“Tutto scorre, ogni apparizione ha forma effimera”, con queste parole tratte dal XV libro delle Metamorfosi di Ovidio, Davy Pieters introduce le linee fondamentali del suo spettacolo How did I die, che arriva alla Biennale Teatro 2018. Se tutto è destinato a passare, sembra dirci il regista olandese, allora nulla può essere interpretato in modo univoco.
Ecco, dunque, che la ricostruzione dei fatti, come accade alle indagini della polizia scientifica, appare la modalità più pertinente per appurare la verità. Ma le verità possono essere manipolate e la cultura visiva e tecnologica contemporanea possiede gli strumenti per consentire tali manipolazioni.
Come sono morto
How did I die recita il titolo originale, è questo il plot dello spettacolo, ovvero il racconto di una morte, o meglio di un omicidio, letto attraverso una catena di associazioni messe in scena prevalentemente a ritroso. Una giovane donna viene uccisa, ma il probabile assassino e il movente vengono smontati di continuo, grazie all’aggiunta di particolari, quasi sempre minimi o apparentemente insignificanti, che contribuiscono a modificare l’impianto della storia. E’ lo spettatore il vero detective, è chiamato infatti a ricostruire la vicenda che davanti ai suoi occhi si svolge a ritroso o in avanti, esattamente come un video quando viene lavorato dal suo editor. La ricostruzione di una vicenda, in definitiva, avvicina alla verità o può risultare fuorviante?
La verità si costruisce
La verità non è sempre e solo un dogma, è innanzitutto una somma di più verità. Questo vuol dire che una verità si può sempre costruire e modelli di variabili capaci di influire su tale costruzione sono riproducibili. Per questo Pieters ritiene che, quando le persone non comprendono, hanno bisogno di inventare una narrativa proprio per spiegare l’inspiegabile. E lo spettacolo è appunto questo: mostrare il bisogno di delimitare cause, effetti o conclusioni logiche di qualcosa, la vita appunto, che per sua natura è invece caotica e spesso incomprensibile. I tre bravissimi interpreti, ottima razza di performer ai quali Latella ha intitolato questa edizione 2018, riescono a dare la misura di una storia che si azzera, torna indietro ma poi accelera in avanti, mentre i movimenti del corpo si scompongono, reiterano scatti o catturano immobilità.

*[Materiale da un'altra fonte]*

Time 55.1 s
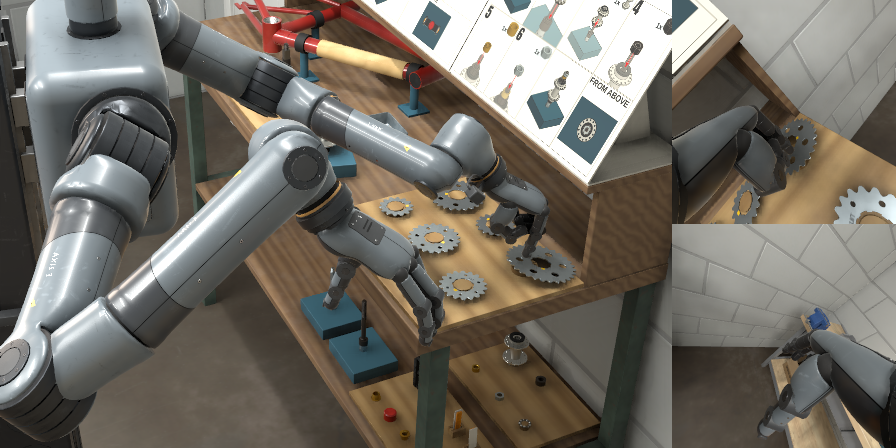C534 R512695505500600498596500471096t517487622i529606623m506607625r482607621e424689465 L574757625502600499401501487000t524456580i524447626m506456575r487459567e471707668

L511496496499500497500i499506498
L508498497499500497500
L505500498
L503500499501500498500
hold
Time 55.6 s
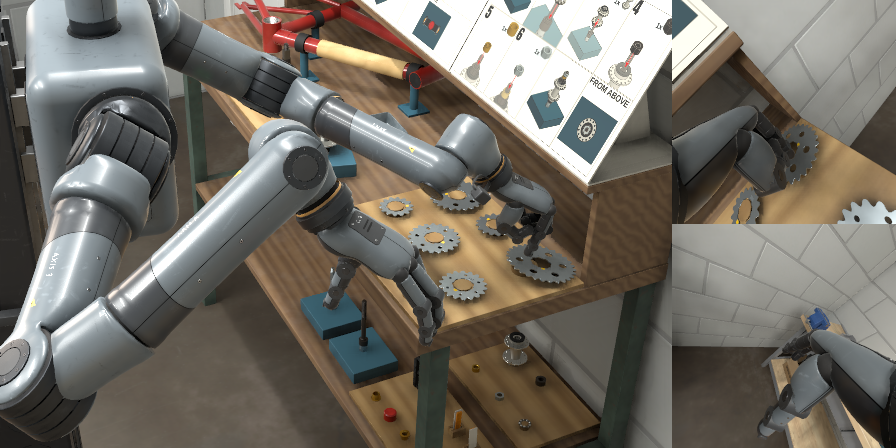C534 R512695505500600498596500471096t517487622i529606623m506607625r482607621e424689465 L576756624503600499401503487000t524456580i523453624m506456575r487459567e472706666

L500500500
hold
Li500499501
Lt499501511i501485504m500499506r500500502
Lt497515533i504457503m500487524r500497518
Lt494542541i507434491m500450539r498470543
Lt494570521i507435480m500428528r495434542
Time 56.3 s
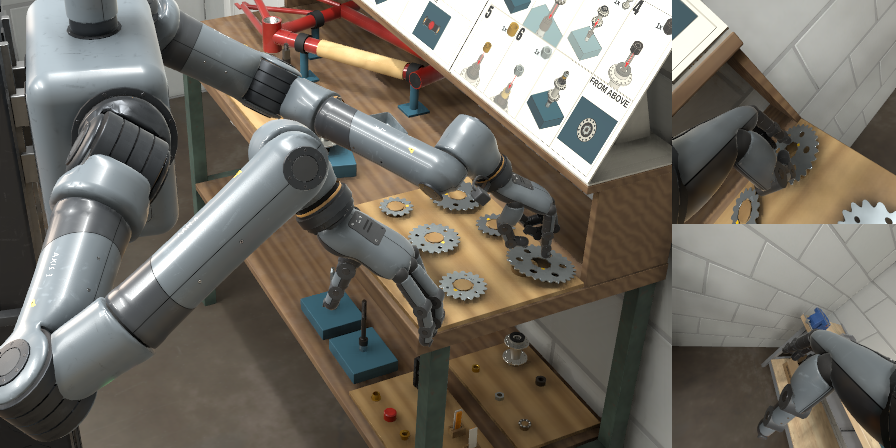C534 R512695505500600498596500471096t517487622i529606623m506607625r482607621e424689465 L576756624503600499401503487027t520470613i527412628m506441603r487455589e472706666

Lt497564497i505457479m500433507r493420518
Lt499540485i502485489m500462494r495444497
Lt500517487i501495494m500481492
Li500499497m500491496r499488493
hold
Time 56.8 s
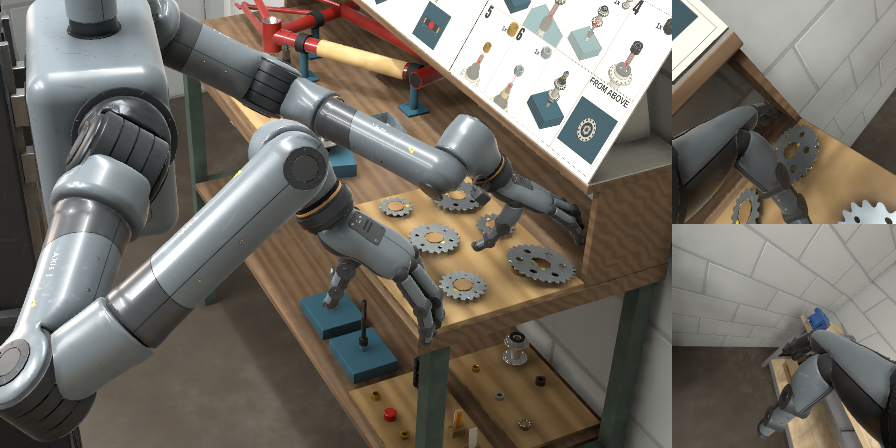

Purtroppo non sempre le catene associative risultano così chiare come il regista probabilmente immaginava e lo spettatore, in alcuni momenti, smarrisce il suo compito di detective, annaspando di fronte a collegamenti troppo labili. Lo spettacolo, tuttavia, possiede ritmo e ironia, così i nostri tre attori/performer/personaggi sembrano non prendersi mai troppo sul serio: hanno compreso che trattare la verità come una finzione è l’unica via d’uscita. E l’unico modo, in fondo, di fare teatro.
Spettacolo: How did I die
Visto al Teatro alle Tese di Venezia.